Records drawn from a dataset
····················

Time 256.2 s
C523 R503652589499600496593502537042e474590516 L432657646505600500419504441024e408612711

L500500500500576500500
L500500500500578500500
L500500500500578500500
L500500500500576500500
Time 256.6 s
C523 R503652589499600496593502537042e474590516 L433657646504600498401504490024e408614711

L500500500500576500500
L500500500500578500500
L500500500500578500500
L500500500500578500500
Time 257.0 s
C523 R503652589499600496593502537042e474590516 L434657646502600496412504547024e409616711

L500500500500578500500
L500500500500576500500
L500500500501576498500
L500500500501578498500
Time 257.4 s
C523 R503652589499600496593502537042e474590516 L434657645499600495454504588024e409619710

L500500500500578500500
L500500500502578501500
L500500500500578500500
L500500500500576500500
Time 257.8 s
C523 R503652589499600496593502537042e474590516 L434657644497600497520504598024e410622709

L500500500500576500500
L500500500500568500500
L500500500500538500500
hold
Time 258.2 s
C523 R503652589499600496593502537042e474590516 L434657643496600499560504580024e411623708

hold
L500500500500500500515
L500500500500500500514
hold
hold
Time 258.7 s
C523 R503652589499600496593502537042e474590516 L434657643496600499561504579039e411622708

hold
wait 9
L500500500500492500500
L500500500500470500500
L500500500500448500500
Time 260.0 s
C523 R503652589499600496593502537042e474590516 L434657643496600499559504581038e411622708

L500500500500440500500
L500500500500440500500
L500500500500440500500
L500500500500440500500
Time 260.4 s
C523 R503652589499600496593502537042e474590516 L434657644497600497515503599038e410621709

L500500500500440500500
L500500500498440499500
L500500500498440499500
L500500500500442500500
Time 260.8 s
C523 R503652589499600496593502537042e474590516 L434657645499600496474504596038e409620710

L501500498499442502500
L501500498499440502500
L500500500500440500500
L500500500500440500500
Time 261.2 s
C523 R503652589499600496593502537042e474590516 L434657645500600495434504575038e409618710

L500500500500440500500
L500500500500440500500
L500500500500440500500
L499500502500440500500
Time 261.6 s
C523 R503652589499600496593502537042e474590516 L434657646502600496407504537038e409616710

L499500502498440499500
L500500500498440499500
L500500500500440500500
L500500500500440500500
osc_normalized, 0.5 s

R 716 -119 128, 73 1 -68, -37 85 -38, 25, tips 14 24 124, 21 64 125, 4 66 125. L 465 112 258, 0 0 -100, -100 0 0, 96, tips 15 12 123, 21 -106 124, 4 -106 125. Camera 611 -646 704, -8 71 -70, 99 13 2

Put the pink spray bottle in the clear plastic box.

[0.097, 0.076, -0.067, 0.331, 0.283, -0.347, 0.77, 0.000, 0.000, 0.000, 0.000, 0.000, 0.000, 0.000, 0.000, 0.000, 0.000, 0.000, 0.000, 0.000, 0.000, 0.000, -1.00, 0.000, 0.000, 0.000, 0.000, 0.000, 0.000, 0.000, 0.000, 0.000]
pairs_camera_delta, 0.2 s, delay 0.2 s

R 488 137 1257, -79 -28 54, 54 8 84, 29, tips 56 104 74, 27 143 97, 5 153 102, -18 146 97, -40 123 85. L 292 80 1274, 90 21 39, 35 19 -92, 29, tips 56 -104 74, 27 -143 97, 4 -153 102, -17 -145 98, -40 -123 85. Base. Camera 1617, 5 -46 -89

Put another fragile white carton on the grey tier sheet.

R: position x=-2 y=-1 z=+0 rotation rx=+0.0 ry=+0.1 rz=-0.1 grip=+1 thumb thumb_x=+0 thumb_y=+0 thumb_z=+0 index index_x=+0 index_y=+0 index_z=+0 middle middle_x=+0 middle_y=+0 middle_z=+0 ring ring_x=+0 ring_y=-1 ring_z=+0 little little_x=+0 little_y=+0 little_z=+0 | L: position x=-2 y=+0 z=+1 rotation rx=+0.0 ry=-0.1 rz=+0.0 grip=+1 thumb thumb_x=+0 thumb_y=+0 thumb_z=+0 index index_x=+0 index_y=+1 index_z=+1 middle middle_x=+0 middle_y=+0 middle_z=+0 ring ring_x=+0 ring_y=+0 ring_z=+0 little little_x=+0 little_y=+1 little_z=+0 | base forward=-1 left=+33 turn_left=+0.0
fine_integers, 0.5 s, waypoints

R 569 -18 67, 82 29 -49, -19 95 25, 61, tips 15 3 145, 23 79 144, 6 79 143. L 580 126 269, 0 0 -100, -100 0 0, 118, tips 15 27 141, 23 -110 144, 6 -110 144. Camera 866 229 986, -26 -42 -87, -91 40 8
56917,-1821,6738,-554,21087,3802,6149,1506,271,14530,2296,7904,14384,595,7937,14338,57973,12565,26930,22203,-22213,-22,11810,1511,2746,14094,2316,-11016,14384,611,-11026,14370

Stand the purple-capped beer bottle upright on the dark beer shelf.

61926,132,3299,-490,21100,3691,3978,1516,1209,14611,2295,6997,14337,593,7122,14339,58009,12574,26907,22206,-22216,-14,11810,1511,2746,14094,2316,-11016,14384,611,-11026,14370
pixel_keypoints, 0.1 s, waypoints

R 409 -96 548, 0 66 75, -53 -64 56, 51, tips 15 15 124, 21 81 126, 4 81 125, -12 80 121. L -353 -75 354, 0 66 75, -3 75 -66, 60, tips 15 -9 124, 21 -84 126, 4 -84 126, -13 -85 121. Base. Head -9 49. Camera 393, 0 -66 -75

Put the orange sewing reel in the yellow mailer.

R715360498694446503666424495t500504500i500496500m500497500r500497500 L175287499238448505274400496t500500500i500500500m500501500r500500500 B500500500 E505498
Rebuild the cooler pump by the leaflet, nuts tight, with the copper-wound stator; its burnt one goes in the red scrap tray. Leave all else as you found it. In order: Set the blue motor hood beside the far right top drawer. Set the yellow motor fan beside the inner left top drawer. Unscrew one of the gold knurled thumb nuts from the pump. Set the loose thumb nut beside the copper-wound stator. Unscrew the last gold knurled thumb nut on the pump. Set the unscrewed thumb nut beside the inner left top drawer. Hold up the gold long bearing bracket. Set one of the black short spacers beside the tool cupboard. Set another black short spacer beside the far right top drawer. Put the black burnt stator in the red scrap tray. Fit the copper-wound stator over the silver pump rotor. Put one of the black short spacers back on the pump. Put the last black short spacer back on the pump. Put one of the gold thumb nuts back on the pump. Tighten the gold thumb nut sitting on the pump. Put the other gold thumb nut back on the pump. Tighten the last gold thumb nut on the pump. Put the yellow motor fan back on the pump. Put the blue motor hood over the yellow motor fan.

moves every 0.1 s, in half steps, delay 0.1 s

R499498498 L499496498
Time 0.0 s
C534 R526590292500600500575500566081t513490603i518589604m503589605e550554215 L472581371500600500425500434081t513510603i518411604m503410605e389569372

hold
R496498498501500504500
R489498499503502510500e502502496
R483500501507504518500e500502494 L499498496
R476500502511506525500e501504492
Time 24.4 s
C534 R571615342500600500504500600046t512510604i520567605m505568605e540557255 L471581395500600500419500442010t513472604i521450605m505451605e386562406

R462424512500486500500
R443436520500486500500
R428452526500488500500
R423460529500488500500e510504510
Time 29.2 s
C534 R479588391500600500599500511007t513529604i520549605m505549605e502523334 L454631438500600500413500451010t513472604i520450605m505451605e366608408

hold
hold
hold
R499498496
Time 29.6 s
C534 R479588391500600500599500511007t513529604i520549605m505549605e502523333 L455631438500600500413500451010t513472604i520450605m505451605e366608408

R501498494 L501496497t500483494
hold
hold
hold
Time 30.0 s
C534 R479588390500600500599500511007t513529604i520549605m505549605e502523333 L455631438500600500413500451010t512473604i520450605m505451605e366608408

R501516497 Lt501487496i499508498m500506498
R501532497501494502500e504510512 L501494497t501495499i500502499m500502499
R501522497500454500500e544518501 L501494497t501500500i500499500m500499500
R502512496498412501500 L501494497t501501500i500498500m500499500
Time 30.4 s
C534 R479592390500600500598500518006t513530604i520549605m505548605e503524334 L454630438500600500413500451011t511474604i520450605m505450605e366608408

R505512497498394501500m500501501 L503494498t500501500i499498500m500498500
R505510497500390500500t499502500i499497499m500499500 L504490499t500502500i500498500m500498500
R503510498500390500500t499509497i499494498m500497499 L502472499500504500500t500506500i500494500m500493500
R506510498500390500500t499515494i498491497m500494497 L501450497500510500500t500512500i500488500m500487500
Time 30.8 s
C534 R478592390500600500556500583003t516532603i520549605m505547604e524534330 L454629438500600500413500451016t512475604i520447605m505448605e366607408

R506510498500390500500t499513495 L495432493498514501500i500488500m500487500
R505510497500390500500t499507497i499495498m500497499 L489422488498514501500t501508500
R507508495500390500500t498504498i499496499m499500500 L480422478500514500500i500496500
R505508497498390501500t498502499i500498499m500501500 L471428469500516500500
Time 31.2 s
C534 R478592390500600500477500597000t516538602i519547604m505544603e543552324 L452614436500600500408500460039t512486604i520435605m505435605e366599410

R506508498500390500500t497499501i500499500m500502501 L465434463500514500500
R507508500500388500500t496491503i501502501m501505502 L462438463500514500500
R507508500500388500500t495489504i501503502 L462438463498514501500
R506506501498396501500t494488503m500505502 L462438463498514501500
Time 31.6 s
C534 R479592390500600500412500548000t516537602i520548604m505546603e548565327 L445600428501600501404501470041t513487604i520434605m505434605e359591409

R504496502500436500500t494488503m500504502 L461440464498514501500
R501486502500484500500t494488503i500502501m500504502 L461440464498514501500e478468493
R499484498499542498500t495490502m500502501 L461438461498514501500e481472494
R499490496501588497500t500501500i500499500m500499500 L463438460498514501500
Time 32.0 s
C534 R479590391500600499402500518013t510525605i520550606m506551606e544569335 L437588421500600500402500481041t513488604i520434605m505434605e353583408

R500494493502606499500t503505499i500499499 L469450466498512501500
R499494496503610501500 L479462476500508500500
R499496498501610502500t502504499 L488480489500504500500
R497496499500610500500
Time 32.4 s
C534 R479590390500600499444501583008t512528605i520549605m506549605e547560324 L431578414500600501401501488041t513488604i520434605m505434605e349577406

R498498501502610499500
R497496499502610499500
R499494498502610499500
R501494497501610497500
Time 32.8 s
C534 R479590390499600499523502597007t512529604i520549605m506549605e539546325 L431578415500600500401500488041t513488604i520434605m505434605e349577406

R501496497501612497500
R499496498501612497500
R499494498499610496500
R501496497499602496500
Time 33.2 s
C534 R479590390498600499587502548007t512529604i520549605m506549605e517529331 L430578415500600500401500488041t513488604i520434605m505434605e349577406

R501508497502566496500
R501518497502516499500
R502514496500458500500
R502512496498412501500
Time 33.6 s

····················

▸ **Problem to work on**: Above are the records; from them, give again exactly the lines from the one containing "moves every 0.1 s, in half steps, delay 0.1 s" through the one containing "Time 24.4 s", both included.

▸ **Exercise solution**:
moves every 0.1 s, in half steps, delay 0.1 s

R499498498 L499496498
Time 0.0 s
C534 R526590292500600500575500566081t513490603i518589604m503589605e550554215 L472581371500600500425500434081t513510603i518411604m503410605e389569372

hold
R496498498501500504500
R489498499503502510500e502502496
R483500501507504518500e500502494 L499498496
R476500502511506525500e501504492
Time 24.4 s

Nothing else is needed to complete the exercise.